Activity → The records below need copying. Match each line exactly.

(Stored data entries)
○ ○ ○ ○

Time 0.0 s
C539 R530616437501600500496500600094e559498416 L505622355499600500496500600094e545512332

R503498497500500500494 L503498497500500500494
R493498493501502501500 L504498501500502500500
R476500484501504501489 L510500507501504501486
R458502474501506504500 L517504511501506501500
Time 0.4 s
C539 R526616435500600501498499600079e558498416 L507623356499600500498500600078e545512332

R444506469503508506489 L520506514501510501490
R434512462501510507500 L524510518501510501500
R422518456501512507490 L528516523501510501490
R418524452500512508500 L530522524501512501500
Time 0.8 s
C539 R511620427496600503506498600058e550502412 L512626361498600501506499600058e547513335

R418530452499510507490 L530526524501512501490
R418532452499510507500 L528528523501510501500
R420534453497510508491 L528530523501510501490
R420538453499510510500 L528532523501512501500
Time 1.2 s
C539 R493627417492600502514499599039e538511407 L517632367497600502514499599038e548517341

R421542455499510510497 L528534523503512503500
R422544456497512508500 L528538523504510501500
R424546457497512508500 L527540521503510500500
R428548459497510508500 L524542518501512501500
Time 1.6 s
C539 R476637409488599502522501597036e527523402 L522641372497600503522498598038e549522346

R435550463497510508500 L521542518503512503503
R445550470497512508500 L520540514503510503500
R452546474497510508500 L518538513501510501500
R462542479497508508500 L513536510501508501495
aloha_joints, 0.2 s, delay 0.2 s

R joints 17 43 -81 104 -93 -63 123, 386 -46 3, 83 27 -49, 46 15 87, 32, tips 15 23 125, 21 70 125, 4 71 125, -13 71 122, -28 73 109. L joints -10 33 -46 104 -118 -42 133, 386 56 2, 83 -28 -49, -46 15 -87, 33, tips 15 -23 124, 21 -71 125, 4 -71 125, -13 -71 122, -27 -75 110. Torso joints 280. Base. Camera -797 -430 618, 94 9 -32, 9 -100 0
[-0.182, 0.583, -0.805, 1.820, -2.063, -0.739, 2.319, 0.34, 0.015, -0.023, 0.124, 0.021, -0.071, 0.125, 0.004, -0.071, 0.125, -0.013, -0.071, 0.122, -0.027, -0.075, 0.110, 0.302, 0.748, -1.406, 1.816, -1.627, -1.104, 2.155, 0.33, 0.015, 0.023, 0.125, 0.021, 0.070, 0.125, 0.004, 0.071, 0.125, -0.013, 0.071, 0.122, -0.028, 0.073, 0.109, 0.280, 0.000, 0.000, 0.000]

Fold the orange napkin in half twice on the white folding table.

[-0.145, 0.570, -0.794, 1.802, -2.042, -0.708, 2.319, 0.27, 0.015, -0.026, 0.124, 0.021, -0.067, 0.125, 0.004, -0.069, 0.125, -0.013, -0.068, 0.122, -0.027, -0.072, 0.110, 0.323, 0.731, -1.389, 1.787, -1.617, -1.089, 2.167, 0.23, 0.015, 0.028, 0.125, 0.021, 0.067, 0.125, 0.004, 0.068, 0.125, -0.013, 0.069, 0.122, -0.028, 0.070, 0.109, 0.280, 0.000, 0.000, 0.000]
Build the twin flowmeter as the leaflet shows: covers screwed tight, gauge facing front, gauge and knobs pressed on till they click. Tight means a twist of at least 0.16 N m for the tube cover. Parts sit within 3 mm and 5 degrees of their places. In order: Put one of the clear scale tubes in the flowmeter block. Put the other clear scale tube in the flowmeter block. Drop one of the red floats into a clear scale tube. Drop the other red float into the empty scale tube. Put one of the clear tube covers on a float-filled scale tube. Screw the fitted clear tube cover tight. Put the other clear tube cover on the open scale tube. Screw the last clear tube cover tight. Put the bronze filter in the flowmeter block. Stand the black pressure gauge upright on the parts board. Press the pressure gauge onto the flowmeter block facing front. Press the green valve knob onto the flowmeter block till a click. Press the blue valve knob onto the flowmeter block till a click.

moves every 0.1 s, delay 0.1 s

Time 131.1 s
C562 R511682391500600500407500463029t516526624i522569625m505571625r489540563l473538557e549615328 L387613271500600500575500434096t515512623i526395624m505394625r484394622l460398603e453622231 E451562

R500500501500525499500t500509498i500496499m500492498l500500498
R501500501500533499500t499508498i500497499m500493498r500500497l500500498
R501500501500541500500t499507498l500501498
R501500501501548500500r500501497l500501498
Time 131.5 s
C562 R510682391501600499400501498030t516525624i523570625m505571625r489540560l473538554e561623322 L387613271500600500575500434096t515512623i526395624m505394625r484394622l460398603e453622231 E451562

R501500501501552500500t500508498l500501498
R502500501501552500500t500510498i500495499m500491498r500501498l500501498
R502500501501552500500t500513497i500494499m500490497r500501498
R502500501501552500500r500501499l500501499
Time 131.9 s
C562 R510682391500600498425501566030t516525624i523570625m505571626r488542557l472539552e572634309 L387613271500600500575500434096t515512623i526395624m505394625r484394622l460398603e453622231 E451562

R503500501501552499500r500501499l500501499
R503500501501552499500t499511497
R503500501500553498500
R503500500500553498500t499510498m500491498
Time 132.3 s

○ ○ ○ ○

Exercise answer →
Time 0.0 s
C539 R530616437501600500496500600094e559498416 L505622355499600500496500600094e545512332

R503498497500500500494 L503498497500500500494
R493498493501502501500 L504498501500502500500
R476500484501504501489 L510500507501504501486
R458502474501506504500 L517504511501506501500
Time 0.4 s
C539 R526616435500600501498499600079e558498416 L507623356499600500498500600078e545512332

R444506469503508506489 L520506514501510501490
R434512462501510507500 L524510518501510501500
R422518456501512507490 L528516523501510501490
R418524452500512508500 L530522524501512501500
Time 0.8 s
C539 R511620427496600503506498600058e550502412 L512626361498600501506499600058e547513335

R418530452499510507490 L530526524501512501490
R418532452499510507500 L528528523501510501500
R420534453497510508491 L528530523501510501490
R420538453499510510500 L528532523501512501500
Time 1.2 s
C539 R493627417492600502514499599039e538511407 L517632367497600502514499599038e548517341

R421542455499510510497 L528534523503512503500
R422544456497512508500 L528538523504510501500
R424546457497512508500 L527540521503510500500
R428548459497510508500 L524542518501512501500
Time 1.6 s
C539 R476637409488599502522501597036e527523402 L522641372497600503522498598038e549522346

R435550463497510508500 L521542518503512503503
R445550470497512508500 L520540514503510503500
R452546474497510508500 L518538513501510501500
R462542479497508508500 L513536510501508501495
aloha_joints, 0.2 s, delay 0.2 s

R joints 17 43 -81 104 -93 -63 123, 386 -46 3, 83 27 -49, 46 15 87, 32, tips 15 23 125, 21 70 125, 4 71 125, -13 71 122, -28 73 109. L joints -10 33 -46 104 -118 -42 133, 386 56 2, 83 -28 -49, -46 15 -87, 33, tips 15 -23 124, 21 -71 125, 4 -71 125, -13 -71 122, -27 -75 110. Torso joints 280. Base. Camera -797 -430 618, 94 9 -32, 9 -100 0
[-0.182, 0.583, -0.805, 1.820, -2.063, -0.739, 2.319, 0.34, 0.015, -0.023, 0.124, 0.021, -0.071, 0.125, 0.004, -0.071, 0.125, -0.013, -0.071, 0.122, -0.027, -0.075, 0.110, 0.302, 0.748, -1.406, 1.816, -1.627, -1.104, 2.155, 0.33, 0.015, 0.023, 0.125, 0.021, 0.070, 0.125, 0.004, 0.071, 0.125, -0.013, 0.071, 0.122, -0.028, 0.073, 0.109, 0.280, 0.000, 0.000, 0.000]

Fold the orange napkin in half twice on the white folding table.

[-0.145, 0.570, -0.794, 1.802, -2.042, -0.708, 2.319, 0.27, 0.015, -0.026, 0.124, 0.021, -0.067, 0.125, 0.004, -0.069, 0.125, -0.013, -0.068, 0.122, -0.027, -0.072, 0.110, 0.323, 0.731, -1.389, 1.787, -1.617, -1.089, 2.167, 0.23, 0.015, 0.028, 0.125, 0.021, 0.067, 0.125, 0.004, 0.068, 0.125, -0.013, 0.069, 0.122, -0.028, 0.070, 0.109, 0.280, 0.000, 0.000, 0.000]
Build the twin flowmeter as the leaflet shows: covers screwed tight, gauge facing front, gauge and knobs pressed on till they click. Tight means a twist of at least 0.16 N m for the tube cover. Parts sit within 3 mm and 5 degrees of their places. In order: Put one of the clear scale tubes in the flowmeter block. Put the other clear scale tube in the flowmeter block. Drop one of the red floats into a clear scale tube. Drop the other red float into the empty scale tube. Put one of the clear tube covers on a float-filled scale tube. Screw the fitted clear tube cover tight. Put the other clear tube cover on the open scale tube. Screw the last clear tube cover tight. Put the bronze filter in the flowmeter block. Stand the black pressure gauge upright on the parts board. Press the pressure gauge onto the flowmeter block facing front. Press the green valve knob onto the flowmeter block till a click. Press the blue valve knob onto the flowmeter block till a click.

moves every 0.1 s, delay 0.1 s

Time 131.1 s
C562 R511682391500600500407500463029t516526624i522569625m505571625r489540563l473538557e549615328 L387613271500600500575500434096t515512623i526395624m505394625r484394622l460398603e453622231 E451562

R500500501500525499500t500509498i500496499m500492498l500500498
R501500501500533499500t499508498i500497499m500493498r500500497l500500498
R501500501500541500500t499507498l500501498
R501500501501548500500r500501497l500501498
Time 131.5 s
C562 R510682391501600499400501498030t516525624i523570625m505571625r489540560l473538554e561623322 L387613271500600500575500434096t515512623i526395624m505394625r484394622l460398603e453622231 E451562

R501500501501552500500t500508498l500501498
R502500501501552500500t500510498i500495499m500491498r500501498l500501498
R502500501501552500500t500513497i500494499m500490497r500501498
R502500501501552500500r500501499l500501499
Time 131.9 s
C562 R510682391500600498425501566030t516525624i523570625m505571626r488542557l472539552e572634309 L387613271500600500575500434096t515512623i526395624m505394625r484394622l460398603e453622231 E451562

R503500501501552499500r500501499l500501499
R503500501501552499500t499511497
R503500501500553498500
R503500500500553498500t499510498m500491498
Time 132.3 s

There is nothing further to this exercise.